X86 is particularly friendly to self modifying code, going so far as to require fewer fences and hints when code is modified. It’s generally easier to implement self- and cross-modifying code on x86 than other ISAs, like say arm.
(I manage a team thag writes self modifying code for a living.)
It's quite widely used for dynamic library jump tables. When calling a function in a dynamically linked library, it calls a stub, which is initially a call to the lazy linker, but gets replaced with a call to the resolved function.
You may be remembering early x86 chips that didn't properly invalidate the instruction cache after a write. Modern chips are fully cache-coherent.
This is interesting. I've read documentation about dynamic linking and it describes this replacement process but I never truly understood the fact it was self-modifying code. Doesn't this imply the program's code is writable? I know that JIT compilers also emit code into writable and executable pages. Aren't there security implications?
There are. That’s why dynamic linking typically doesn’t use self-modifying code and JIT compilers take a number of precautions to prevent attackers from being able to execute arbitrary code.
I don't know much about x86, but on other cpus/architectures (PowerPC, MIPS, and possibly others) one might still need to fiddle with the instruction cache.
Yes but it still needs to:
a) empty the write buffers into the cache, then
b) flush the current instruction stream (in case the CPU has already fetched and decoded instructions from the modified memory)
Doing this on every write (especially considering multiple possible virtual to physical mappings) is very expensive in terms of hardware - it's why some architectures (RISC-V for example) have explicit instructions to trigger these things
Having written self modifying x86 code. The most annoying thing is that instructions are not a fixed width. This means patching code requires you are able to parse every instruction, or a look up table where each instruction starts or just regenerate the entire code whole cloth. This also can cause problems if self modifying code has more than one thread since you suddenly may need to update 1 to 15 bytes atomically.
Generally, easiest to do the last or put NOPs or doing something like windows hot patch point for functions. Where hot patchable functions are preceded with a 5 bytes of nops, and the function always starts with MOV EDI, EDI which again is a pretty much a NOP, but takes two bytes.
This allows one to replace MOV EDI, EDI to a short jump to the start of those 5 bytes which is large enough to hold a long jump to any code. Windows went this route because originally multi byte NOPs where not part of the spec so if you used the one byte NOPs not only would each nop need to be execute slowing down function calls, but in multi-threaded code you would have to lock all threads to edit the code since it would be fetching on byte at time ect...
The original 8086 had a six byte instruction cache (the 8088 in the original IBM PC had a four byte instruction cache). If you modify an instruction less than six bytes away, it won't be seen by the CPU unless you issue a JMP (or CALL) instruction. It was not normally that big of an issue (just make sure you modify the instruction from far enough away). You can use the fact that the 8086 has a six byte instruction cache and the 8088 a four byte instruction cache to determine which CPU the program is executing on.

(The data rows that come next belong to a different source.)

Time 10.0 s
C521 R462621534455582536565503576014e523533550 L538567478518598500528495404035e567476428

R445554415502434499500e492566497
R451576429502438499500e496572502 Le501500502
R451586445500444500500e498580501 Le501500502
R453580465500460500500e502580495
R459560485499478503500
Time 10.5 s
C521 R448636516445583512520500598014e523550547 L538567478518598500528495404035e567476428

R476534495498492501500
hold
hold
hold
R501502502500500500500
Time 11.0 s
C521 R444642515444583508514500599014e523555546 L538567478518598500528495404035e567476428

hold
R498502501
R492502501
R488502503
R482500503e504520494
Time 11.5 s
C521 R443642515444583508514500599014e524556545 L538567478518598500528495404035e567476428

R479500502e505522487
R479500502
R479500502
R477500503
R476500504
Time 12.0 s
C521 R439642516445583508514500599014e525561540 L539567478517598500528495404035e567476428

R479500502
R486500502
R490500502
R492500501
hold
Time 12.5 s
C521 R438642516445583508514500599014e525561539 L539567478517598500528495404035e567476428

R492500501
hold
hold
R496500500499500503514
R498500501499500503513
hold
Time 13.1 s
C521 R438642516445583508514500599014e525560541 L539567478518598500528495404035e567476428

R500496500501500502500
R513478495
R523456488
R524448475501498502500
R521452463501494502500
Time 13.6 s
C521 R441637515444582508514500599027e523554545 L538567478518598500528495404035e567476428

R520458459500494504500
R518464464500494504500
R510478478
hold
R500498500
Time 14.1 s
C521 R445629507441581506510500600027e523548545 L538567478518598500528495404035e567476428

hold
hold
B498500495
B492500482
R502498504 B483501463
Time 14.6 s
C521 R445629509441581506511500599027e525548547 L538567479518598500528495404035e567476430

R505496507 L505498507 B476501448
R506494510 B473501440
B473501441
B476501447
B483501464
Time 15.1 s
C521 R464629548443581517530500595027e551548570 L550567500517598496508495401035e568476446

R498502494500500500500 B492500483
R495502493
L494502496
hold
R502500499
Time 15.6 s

These days, I think you would need to 1) have memory pages with code with write permissions, 2) possibly flush the instruction cache and 3) hope no other thread is using said routine. With today's security concerns, 1) will not be likely, 2) possibly requires elevated privileges (I don't recall---I've only really done ring-3 level code on x86) and 3) is probably okay in a single-threaded program.
I remember using the instruction-cache as a way to catch debuggers single-stepping through my code. If you rewrote a near instruction to be a jump-to-self single-steppers would fall victim to it..
When I was young I imagined that when I'll be an advanced programming/CS student I would learn advanced stuff like self-modifying code. Too bad real life is not that exciting...
Which is kind of interesting considering how removed the assembly which was written is from what is actually executed. You'd think x86 would be even less likely to notice you changed the plan out from underneath it.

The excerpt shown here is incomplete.